The riskiest part of the whole experiment was to get the executor code in the app. We tried out several iterations to make this as concise as possible. C# being a very high level and robust language gave us semantics that would have otherwise required a ton more lines in other languages
The hook dll was read from the jpeg file from inside a PropertyChangedCallback that was registered by overriding the metadata of the WPF application’s BackgroundProperty using FrameworkPropertyMetadata. .net also like Java allows for Reflection, allowing you to load a resource, inspect and execute it. In this case the Activator.CreateInstance does the magic, within a static constructor inside the WPF app.

For the curiouser, reverse engineering the above piece of code will give your a crystal clear picture.

This 24 line code was sneaked into the production deployment along with a 20 file change list for a major feature on a Friday evening. The commit mail as usual was read by most of the devs but the feature being complex took the cynosure and most of the code wasn’t seen in the large list. And for those who saw it assumed it to be part of the feature.
Note: This was at a time when we didn’t have version controls like git and people didn’t commit for every small feature. Change list sometimes varied between 10 lines to 25 files during a refactor.

As an exercise here’s the code embedded in a similar image. Try extracting it decompiling. It’s gratifying.

Code embedded in image

I am sure it was an exciting morning, the day the code went into production. But it got really fun when we leaked out some clues and it became the Harlem Shake of its time in that company.

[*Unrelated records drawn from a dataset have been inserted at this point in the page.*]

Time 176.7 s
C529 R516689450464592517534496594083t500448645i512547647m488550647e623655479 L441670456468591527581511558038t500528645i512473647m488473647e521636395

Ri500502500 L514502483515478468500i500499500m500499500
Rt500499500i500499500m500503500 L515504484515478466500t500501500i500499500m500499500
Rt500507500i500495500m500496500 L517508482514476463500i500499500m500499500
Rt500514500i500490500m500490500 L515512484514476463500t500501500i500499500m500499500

What’s most important is creative exercises like this molded my thought process and it all came back when I finally decided to build a company.

Who knew?

Cucumbertown today is riddled with Easter Eggs. An arms race by us founders to screw time. So perk your ears, let’s have some fun.
Benedict Cumberbatch may like us.

Notes:

  1. Its been a long time since I’ve coded in C# and chances are that some of the libraries and API calls are outdated
  2. I have left out a lot of minute details like the need for double compiling etc.